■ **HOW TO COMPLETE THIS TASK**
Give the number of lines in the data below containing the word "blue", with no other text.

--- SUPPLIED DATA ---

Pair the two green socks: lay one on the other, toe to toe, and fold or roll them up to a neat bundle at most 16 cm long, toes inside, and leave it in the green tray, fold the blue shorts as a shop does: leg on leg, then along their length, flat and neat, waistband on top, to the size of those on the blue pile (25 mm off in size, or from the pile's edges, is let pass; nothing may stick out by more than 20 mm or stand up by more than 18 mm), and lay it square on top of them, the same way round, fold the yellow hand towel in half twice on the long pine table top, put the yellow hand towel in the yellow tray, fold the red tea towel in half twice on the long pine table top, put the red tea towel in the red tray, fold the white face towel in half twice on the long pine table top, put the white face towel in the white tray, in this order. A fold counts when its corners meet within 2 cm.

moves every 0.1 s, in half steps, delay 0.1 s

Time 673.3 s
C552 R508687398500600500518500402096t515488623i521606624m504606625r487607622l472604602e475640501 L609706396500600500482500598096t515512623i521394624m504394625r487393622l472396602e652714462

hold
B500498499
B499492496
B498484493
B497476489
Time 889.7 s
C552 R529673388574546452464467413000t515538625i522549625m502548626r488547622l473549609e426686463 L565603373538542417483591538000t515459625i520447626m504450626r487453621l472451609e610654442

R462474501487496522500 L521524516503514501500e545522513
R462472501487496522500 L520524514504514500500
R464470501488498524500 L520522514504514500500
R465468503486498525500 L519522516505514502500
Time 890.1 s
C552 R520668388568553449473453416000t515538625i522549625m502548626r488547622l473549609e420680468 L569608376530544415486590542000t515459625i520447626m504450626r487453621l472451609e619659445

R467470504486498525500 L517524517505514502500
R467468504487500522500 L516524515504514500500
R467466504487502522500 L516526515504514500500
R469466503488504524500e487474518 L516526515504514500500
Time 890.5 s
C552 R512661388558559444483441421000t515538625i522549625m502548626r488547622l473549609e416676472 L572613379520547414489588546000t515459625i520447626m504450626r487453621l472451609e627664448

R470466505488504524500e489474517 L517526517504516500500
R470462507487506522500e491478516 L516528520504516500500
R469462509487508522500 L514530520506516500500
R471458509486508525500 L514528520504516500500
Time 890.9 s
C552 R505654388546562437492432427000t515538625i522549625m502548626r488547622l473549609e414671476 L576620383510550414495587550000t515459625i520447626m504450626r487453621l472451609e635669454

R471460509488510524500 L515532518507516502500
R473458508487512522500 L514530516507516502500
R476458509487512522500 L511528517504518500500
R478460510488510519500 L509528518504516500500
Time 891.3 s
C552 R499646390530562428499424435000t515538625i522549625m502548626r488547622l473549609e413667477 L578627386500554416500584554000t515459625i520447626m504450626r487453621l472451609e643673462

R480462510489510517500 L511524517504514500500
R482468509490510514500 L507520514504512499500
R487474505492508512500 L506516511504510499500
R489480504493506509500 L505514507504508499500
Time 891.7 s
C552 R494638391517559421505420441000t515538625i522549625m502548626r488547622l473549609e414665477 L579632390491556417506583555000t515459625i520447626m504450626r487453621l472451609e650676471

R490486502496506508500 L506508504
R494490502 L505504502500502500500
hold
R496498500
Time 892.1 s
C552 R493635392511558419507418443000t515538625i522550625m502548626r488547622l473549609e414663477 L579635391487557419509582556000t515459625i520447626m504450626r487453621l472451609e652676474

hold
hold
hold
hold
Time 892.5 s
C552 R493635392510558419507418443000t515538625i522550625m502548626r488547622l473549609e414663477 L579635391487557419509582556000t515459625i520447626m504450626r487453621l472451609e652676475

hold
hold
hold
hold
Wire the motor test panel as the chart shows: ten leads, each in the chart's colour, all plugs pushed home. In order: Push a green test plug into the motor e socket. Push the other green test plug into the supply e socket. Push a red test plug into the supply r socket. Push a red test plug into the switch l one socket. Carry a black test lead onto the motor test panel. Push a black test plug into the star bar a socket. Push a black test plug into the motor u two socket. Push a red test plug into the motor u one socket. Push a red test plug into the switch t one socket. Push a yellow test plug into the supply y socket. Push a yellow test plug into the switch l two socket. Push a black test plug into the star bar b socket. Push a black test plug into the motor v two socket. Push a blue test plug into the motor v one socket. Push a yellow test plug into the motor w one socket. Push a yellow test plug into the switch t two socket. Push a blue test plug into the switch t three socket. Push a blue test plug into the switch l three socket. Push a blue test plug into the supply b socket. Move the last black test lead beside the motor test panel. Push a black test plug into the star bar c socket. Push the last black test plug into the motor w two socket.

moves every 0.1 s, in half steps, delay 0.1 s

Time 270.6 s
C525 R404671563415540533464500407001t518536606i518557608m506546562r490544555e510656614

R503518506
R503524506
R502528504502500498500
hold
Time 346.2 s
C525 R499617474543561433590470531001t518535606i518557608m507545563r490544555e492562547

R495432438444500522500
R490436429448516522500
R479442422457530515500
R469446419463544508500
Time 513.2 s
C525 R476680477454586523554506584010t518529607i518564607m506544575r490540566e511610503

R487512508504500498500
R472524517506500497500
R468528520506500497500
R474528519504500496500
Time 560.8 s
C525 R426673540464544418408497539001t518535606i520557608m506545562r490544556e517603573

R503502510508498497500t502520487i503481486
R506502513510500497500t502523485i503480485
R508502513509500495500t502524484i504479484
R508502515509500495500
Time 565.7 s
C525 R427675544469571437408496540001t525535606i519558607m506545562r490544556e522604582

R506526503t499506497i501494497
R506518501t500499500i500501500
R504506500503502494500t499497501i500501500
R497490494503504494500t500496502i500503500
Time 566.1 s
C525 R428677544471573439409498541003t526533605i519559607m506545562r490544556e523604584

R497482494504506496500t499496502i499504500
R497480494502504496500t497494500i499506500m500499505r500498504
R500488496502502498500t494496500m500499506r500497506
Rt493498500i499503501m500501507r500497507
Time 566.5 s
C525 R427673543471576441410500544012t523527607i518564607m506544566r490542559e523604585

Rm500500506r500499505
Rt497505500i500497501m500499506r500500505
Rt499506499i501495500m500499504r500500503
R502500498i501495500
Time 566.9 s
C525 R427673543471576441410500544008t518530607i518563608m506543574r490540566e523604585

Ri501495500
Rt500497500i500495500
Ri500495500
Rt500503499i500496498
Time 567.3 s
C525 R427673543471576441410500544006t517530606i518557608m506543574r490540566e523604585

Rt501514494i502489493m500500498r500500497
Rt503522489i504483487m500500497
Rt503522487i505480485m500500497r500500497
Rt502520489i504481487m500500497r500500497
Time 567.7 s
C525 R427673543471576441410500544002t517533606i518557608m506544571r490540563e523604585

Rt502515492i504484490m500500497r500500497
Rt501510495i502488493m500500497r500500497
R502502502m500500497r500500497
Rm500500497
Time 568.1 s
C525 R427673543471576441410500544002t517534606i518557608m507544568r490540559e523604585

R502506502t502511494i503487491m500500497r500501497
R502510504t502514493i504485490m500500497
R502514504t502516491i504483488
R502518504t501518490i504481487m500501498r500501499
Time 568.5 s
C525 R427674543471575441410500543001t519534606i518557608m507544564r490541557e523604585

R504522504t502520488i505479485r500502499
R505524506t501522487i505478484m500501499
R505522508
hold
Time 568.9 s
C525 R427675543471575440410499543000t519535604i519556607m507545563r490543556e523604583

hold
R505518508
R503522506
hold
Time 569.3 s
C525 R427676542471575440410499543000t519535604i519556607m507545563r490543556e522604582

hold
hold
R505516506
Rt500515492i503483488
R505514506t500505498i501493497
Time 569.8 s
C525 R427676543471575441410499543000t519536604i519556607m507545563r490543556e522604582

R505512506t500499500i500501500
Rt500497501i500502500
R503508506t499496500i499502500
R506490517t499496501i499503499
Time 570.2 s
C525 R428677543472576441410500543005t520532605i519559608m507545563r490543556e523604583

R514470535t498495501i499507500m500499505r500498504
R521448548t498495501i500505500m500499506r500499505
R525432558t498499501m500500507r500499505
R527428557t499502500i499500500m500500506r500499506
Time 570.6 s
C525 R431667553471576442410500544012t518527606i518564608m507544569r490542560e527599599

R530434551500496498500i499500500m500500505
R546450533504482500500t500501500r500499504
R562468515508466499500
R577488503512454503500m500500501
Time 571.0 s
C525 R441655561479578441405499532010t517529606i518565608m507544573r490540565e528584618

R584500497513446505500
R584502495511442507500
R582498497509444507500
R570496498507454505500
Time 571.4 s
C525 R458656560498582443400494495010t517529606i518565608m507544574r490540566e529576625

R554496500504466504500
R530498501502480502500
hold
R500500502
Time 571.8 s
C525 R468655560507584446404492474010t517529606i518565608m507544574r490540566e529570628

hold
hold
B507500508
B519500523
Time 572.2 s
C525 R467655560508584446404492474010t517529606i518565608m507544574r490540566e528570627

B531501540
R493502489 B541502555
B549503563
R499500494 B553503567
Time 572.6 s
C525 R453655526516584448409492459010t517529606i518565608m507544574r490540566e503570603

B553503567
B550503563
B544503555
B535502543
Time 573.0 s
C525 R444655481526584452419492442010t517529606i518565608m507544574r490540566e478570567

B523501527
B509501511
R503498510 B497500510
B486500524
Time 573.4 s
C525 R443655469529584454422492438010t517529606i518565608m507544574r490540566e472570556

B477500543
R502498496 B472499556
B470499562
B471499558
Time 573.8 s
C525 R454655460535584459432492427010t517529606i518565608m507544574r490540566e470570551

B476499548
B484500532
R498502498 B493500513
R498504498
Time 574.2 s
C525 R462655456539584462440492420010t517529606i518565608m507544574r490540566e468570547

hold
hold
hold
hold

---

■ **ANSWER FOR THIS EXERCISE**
2